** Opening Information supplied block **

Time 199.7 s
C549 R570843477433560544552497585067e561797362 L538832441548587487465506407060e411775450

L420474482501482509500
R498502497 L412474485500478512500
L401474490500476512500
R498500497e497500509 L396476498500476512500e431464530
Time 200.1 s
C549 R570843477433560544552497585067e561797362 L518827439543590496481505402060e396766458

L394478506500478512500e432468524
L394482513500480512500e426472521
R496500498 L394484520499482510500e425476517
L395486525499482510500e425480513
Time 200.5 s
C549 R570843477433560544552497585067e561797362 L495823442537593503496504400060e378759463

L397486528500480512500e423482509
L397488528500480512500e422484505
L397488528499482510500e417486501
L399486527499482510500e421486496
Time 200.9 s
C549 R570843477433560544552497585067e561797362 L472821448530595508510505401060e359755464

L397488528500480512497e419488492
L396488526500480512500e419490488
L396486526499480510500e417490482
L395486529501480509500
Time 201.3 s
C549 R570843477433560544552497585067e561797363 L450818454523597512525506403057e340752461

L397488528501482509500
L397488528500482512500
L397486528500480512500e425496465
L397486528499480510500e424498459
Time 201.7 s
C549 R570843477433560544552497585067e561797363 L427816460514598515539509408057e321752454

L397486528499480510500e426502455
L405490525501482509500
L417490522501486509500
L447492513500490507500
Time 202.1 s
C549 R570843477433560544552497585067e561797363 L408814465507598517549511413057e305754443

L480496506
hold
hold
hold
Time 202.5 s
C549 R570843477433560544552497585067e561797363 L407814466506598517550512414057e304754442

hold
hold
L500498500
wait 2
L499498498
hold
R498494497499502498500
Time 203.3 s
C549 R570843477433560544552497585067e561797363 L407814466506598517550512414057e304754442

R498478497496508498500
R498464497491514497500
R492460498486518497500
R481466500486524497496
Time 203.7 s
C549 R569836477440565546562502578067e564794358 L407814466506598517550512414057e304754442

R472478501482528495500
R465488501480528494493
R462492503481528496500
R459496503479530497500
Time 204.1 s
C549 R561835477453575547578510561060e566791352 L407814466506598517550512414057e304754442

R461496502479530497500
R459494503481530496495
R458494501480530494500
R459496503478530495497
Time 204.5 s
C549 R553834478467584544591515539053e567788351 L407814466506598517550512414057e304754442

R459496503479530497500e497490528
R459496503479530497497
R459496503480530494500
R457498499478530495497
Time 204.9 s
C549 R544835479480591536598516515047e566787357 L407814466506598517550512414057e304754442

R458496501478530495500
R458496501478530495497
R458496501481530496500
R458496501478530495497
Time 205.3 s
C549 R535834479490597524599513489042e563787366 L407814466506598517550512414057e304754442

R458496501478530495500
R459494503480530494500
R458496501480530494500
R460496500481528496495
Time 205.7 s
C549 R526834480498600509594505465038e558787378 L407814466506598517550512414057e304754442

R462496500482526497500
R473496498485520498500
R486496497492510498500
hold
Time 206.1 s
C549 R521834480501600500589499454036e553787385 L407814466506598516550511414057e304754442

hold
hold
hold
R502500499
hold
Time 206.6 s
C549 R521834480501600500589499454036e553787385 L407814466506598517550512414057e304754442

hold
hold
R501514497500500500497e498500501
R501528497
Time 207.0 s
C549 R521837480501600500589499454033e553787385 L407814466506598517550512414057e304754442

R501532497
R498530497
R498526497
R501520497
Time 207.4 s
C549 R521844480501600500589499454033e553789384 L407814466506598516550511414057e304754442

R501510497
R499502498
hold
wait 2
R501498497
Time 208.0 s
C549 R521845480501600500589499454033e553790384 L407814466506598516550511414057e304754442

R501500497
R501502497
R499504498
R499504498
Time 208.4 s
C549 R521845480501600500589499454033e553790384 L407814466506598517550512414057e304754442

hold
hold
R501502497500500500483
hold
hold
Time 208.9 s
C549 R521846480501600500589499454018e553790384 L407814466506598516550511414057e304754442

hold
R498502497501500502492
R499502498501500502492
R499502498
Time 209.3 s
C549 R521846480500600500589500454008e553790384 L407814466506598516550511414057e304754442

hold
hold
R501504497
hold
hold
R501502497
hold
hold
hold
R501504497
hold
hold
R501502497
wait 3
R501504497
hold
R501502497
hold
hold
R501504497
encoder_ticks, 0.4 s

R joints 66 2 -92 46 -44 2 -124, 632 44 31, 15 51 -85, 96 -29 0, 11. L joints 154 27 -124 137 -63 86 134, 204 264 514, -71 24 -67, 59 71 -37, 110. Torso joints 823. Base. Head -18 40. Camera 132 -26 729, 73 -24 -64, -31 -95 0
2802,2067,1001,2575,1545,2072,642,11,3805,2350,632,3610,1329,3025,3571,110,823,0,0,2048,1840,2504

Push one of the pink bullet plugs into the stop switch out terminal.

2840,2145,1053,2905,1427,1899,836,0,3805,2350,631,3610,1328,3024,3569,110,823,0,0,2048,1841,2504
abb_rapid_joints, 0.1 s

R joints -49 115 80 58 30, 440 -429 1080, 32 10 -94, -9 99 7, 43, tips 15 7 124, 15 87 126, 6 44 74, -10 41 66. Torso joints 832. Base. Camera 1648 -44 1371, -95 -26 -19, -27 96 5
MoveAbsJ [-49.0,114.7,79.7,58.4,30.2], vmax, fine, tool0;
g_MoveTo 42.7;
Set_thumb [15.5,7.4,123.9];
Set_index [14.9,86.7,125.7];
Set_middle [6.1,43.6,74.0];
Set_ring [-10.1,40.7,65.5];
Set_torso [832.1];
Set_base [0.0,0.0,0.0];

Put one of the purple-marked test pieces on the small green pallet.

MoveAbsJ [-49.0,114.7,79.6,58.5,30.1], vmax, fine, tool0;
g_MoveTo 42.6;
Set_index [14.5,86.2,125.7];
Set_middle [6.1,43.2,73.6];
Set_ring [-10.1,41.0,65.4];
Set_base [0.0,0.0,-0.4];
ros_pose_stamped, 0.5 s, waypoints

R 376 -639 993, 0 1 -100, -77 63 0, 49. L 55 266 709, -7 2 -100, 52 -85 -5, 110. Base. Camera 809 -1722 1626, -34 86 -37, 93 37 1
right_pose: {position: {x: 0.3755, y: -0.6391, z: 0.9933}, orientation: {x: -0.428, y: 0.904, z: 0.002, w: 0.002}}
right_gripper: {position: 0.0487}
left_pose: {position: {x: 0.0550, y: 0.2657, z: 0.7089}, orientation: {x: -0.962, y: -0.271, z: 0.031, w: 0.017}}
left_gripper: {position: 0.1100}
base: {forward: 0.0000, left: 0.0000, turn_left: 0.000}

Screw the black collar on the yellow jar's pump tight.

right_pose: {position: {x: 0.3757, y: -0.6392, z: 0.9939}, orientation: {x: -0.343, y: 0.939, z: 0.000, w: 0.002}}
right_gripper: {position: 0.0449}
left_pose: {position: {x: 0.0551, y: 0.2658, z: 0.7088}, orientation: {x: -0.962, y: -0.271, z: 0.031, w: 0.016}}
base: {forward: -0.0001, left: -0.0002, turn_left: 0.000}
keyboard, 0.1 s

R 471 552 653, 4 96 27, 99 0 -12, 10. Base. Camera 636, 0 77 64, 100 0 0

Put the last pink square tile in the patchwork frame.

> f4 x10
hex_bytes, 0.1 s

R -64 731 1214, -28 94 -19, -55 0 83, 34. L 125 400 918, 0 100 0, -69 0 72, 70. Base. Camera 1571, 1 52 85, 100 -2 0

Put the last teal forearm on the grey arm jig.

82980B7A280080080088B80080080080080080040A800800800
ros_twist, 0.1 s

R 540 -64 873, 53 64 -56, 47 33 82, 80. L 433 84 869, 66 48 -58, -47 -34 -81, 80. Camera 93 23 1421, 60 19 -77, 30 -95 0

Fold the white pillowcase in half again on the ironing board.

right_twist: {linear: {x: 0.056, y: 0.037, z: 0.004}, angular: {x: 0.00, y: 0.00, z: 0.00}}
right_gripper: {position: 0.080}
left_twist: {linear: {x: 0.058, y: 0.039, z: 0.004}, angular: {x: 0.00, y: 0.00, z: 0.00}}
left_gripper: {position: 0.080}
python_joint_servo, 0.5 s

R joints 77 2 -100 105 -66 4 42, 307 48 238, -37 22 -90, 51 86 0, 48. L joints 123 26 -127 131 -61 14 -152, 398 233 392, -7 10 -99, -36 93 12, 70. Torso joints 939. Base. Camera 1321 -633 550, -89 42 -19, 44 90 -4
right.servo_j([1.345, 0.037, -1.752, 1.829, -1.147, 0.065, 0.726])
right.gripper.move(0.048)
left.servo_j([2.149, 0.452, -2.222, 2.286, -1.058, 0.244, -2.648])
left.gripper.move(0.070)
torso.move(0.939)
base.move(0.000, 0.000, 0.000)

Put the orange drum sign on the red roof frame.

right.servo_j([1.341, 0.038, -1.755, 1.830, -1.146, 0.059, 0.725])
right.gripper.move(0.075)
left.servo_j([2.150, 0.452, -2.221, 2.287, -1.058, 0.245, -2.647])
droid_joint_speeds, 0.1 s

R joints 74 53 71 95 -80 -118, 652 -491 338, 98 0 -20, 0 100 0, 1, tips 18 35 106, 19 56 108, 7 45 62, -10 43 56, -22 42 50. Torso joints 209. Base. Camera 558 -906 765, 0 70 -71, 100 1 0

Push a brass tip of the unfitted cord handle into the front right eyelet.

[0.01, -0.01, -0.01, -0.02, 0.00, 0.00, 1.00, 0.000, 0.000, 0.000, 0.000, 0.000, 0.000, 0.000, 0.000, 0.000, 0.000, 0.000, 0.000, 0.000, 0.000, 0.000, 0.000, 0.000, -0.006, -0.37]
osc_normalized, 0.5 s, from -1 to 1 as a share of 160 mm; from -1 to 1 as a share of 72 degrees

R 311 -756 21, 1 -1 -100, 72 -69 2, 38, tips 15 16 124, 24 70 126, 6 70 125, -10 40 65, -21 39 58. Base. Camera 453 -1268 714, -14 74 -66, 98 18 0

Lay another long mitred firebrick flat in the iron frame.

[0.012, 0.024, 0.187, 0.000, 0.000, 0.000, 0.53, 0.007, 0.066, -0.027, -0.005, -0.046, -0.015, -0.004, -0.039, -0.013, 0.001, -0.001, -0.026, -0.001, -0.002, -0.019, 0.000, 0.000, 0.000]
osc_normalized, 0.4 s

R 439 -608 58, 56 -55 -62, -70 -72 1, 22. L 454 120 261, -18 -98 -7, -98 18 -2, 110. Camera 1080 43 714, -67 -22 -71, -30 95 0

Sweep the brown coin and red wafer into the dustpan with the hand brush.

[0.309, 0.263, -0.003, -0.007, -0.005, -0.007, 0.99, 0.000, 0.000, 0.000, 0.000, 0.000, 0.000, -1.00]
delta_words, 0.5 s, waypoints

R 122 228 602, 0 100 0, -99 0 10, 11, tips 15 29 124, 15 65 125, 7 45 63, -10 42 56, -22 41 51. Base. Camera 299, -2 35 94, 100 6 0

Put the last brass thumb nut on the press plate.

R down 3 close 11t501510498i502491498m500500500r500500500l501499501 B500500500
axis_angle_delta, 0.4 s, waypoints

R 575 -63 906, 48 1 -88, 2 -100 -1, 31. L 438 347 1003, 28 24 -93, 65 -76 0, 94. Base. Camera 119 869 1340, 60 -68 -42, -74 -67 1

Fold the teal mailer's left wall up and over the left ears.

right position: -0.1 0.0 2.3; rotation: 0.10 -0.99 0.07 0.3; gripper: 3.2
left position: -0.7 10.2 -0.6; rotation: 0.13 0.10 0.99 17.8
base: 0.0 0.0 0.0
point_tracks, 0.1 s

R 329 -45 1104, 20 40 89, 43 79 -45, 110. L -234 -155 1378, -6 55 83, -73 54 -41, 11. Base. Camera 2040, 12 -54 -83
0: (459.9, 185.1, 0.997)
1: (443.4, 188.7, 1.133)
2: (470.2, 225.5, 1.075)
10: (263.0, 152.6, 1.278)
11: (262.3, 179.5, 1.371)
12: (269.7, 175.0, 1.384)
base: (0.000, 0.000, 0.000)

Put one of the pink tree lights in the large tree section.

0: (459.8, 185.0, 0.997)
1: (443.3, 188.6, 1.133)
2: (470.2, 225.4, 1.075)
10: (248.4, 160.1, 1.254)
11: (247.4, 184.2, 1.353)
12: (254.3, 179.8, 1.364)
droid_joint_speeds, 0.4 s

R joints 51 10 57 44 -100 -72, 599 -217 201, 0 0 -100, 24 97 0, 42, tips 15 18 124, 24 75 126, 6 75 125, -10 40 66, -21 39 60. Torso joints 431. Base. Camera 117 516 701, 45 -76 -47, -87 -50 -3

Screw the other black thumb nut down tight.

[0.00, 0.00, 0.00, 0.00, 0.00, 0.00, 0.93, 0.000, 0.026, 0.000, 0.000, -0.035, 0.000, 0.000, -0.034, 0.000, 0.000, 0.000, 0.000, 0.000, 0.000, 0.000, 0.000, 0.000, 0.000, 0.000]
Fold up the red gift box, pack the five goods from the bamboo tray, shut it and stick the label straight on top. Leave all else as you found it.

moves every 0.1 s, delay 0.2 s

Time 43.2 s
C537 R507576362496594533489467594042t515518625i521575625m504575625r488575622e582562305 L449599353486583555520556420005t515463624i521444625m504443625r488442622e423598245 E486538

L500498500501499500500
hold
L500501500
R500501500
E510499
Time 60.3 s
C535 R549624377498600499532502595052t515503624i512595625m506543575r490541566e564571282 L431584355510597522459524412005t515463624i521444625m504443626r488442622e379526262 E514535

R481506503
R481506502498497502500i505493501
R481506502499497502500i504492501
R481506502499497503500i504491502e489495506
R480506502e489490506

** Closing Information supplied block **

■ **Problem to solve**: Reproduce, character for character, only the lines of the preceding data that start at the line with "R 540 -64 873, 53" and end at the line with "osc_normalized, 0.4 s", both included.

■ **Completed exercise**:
R 540 -64 873, 53 64 -56, 47 33 82, 80. L 433 84 869, 66 48 -58, -47 -34 -81, 80. Camera 93 23 1421, 60 19 -77, 30 -95 0

Fold the white pillowcase in half again on the ironing board.

right_twist: {linear: {x: 0.056, y: 0.037, z: 0.004}, angular: {x: 0.00, y: 0.00, z: 0.00}}
right_gripper: {position: 0.080}
left_twist: {linear: {x: 0.058, y: 0.039, z: 0.004}, angular: {x: 0.00, y: 0.00, z: 0.00}}
left_gripper: {position: 0.080}
python_joint_servo, 0.5 s

R joints 77 2 -100 105 -66 4 42, 307 48 238, -37 22 -90, 51 86 0, 48. L joints 123 26 -127 131 -61 14 -152, 398 233 392, -7 10 -99, -36 93 12, 70. Torso joints 939. Base. Camera 1321 -633 550, -89 42 -19, 44 90 -4
right.servo_j([1.345, 0.037, -1.752, 1.829, -1.147, 0.065, 0.726])
right.gripper.move(0.048)
left.servo_j([2.149, 0.452, -2.222, 2.286, -1.058, 0.244, -2.648])
left.gripper.move(0.070)
torso.move(0.939)
base.move(0.000, 0.000, 0.000)

Put the orange drum sign on the red roof frame.

right.servo_j([1.341, 0.038, -1.755, 1.830, -1.146, 0.059, 0.725])
right.gripper.move(0.075)
left.servo_j([2.150, 0.452, -2.221, 2.287, -1.058, 0.245, -2.647])
droid_joint_speeds, 0.1 s

R joints 74 53 71 95 -80 -118, 652 -491 338, 98 0 -20, 0 100 0, 1, tips 18 35 106, 19 56 108, 7 45 62, -10 43 56, -22 42 50. Torso joints 209. Base. Camera 558 -906 765, 0 70 -71, 100 1 0

Push a brass tip of the unfitted cord handle into the front right eyelet.

[0.01, -0.01, -0.01, -0.02, 0.00, 0.00, 1.00, 0.000, 0.000, 0.000, 0.000, 0.000, 0.000, 0.000, 0.000, 0.000, 0.000, 0.000, 0.000, 0.000, 0.000, 0.000, 0.000, 0.000, -0.006, -0.37]
osc_normalized, 0.5 s, from -1 to 1 as a share of 160 mm; from -1 to 1 as a share of 72 degrees

R 311 -756 21, 1 -1 -100, 72 -69 2, 38, tips 15 16 124, 24 70 126, 6 70 125, -10 40 65, -21 39 58. Base. Camera 453 -1268 714, -14 74 -66, 98 18 0

Lay another long mitred firebrick flat in the iron frame.

[0.012, 0.024, 0.187, 0.000, 0.000, 0.000, 0.53, 0.007, 0.066, -0.027, -0.005, -0.046, -0.015, -0.004, -0.039, -0.013, 0.001, -0.001, -0.026, -0.001, -0.002, -0.019, 0.000, 0.000, 0.000]
osc_normalized, 0.4 s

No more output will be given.